Both assume a continuation of commissioning from providing and a continuing role for CCGs.  The major difference is that under the 5 Year Forward View the relationships between commissioners and providers are through the internal market and so through legally binding contracts.  Under the Ten Year Plan the relationships or based on collaboration and partnership and arrangements are made through NHS contracts which are not legally enforceable and are outside any competition regulations.  Obviously the SHA supports the removal of the internal market.

The 5 Year Forward View accepts that localities can vary their commissioning structures and in some cases the Health and Wellbeing Board may become the lead commissioner.  The Ten Year Plan assumes that in all localities the Health and Wellbeing Board will take on the role (over time) of the strategic commissioner of all care for the local population.

The 5 Year Forward View accepts the continuation of the tariff system developed up under Health and Social Care Act with the Section 75 Regulations intact but argues that there are already flexibilities that can be used such as year of care tariff.  Under the Ten Year Plan Section 75 is repealed along with the rest of the market architecture and many new possibilities will be permitted.

The situation around NHS providers also shows differences with the 5 Year Forward View accepting the two tier system (with Foundation Trusts and non FTs) but accepts the possibility of some convergence over regulation.  The Ten Year Plan does not address the division but instead argues for new organisational forms which are integrated provider organisations of various kinds.  The SHA position is that there should be a move to a single governance model for all public providers based on the FT model.

The 5 Year Forward View does not really say much about the move to shared decision making and more pervasive and genuine public and patient involvement.
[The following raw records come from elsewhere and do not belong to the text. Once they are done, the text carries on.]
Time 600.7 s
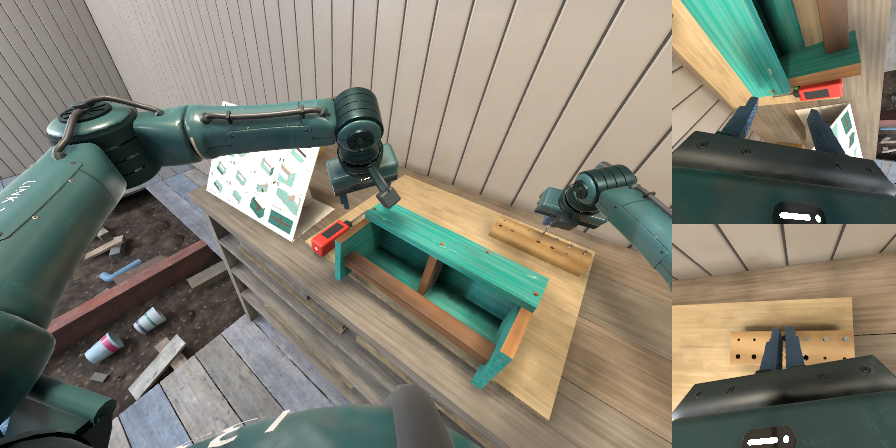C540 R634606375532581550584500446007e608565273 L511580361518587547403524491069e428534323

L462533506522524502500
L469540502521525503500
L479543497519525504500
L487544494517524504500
The Ten Year Plan and the move to whole person care is predicated on the need for much greater involvement across the single system although the complexity of achieving this is not yet addressed.  The 5 Year Forward View gives greater emphasis on the move to personal budgets and direct payments whereas the Ten Year Plan is more about personalisation of care through an integrated system rather than the use of budgets and payments.  The SHA accepts some role for personal budgets but is wary of the wider use of such mechanisms and would be opposed to any suggestion of imposing or even advocating the personal budget approach.
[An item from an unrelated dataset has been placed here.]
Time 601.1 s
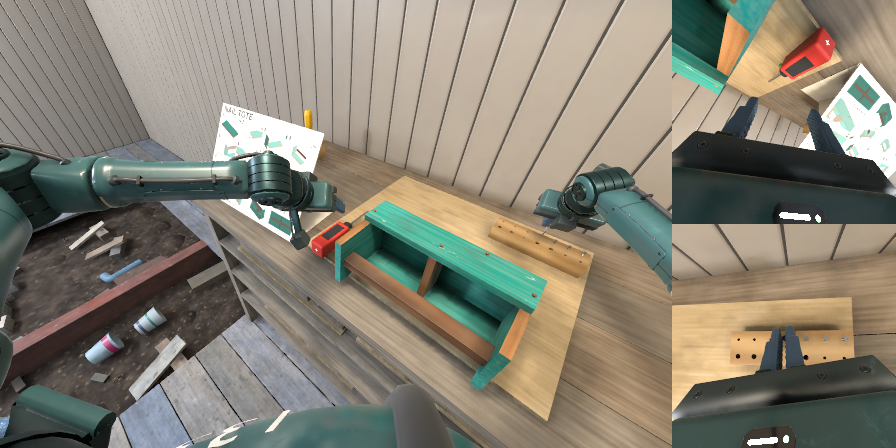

The SHA position is quite closely aligned to the Ten Year Plan but groups such as KONP and the NHS Action Party appear to argue for a greater degree of change to remove the whole of the commissioner/provider split (at least for health care) and for the complete removal of all private provision (except for the 4 established private providers as above).  This is a clear distinction and discussions over the differences might be productive if there could be more information about how greater changes could take place without major destabilisation.

[1] It is worth mentioning that neither the 5 Year Forward View nor the Ten Year Plan are actually plans in the sense of being well defined.